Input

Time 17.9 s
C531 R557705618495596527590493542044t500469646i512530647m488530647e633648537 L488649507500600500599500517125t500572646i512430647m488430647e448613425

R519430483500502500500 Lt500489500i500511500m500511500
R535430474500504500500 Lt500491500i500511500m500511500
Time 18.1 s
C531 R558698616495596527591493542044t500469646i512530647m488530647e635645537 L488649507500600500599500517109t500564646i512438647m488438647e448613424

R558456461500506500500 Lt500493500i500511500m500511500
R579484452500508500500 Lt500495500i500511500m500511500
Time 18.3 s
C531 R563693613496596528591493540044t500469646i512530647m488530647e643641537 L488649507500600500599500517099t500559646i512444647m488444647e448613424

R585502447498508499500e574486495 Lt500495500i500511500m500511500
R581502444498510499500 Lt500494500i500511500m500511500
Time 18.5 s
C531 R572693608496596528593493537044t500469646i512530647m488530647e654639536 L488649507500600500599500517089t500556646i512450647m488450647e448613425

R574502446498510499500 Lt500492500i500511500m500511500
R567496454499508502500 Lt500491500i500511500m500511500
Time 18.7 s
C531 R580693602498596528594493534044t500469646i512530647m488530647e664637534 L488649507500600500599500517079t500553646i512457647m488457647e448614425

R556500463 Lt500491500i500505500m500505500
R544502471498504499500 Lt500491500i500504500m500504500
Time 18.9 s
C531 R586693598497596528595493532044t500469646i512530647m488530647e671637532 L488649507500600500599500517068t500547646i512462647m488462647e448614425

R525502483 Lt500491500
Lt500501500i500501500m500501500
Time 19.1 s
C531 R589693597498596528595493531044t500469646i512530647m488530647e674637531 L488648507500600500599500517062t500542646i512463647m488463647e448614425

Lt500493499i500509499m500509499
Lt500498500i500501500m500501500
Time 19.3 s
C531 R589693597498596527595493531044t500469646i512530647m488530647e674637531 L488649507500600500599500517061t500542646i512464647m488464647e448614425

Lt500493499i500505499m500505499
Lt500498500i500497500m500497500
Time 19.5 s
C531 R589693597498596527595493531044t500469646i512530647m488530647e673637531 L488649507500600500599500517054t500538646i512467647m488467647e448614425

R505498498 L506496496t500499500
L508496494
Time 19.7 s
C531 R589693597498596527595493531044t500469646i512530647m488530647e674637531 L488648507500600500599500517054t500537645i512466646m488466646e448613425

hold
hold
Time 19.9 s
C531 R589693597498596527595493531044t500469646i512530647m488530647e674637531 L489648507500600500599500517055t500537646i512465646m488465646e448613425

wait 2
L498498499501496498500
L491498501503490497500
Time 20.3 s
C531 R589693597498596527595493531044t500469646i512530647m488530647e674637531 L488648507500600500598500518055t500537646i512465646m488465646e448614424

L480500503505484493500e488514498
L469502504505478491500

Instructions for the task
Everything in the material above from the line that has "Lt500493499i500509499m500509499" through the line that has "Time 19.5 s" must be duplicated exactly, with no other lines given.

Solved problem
Lt500493499i500509499m500509499
Lt500498500i500501500m500501500
Time 19.3 s
C531 R589693597498596527595493531044t500469646i512530647m488530647e674637531 L488649507500600500599500517061t500542646i512464647m488464647e448614425

Lt500493499i500505499m500505499
Lt500498500i500497500m500497500
Time 19.5 s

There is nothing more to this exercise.